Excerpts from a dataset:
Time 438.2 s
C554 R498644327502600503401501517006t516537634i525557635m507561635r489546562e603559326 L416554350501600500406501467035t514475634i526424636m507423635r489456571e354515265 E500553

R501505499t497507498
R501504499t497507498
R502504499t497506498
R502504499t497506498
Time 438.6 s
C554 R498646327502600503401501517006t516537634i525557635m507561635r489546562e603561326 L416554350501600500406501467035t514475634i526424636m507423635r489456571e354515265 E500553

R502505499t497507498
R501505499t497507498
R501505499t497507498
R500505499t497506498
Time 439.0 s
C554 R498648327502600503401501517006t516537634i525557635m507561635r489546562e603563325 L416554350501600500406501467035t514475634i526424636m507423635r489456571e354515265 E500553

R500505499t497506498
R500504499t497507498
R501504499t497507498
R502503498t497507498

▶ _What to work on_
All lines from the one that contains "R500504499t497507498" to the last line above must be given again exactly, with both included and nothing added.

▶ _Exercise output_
R500504499t497507498
R501504499t497507498
R502503498t497507498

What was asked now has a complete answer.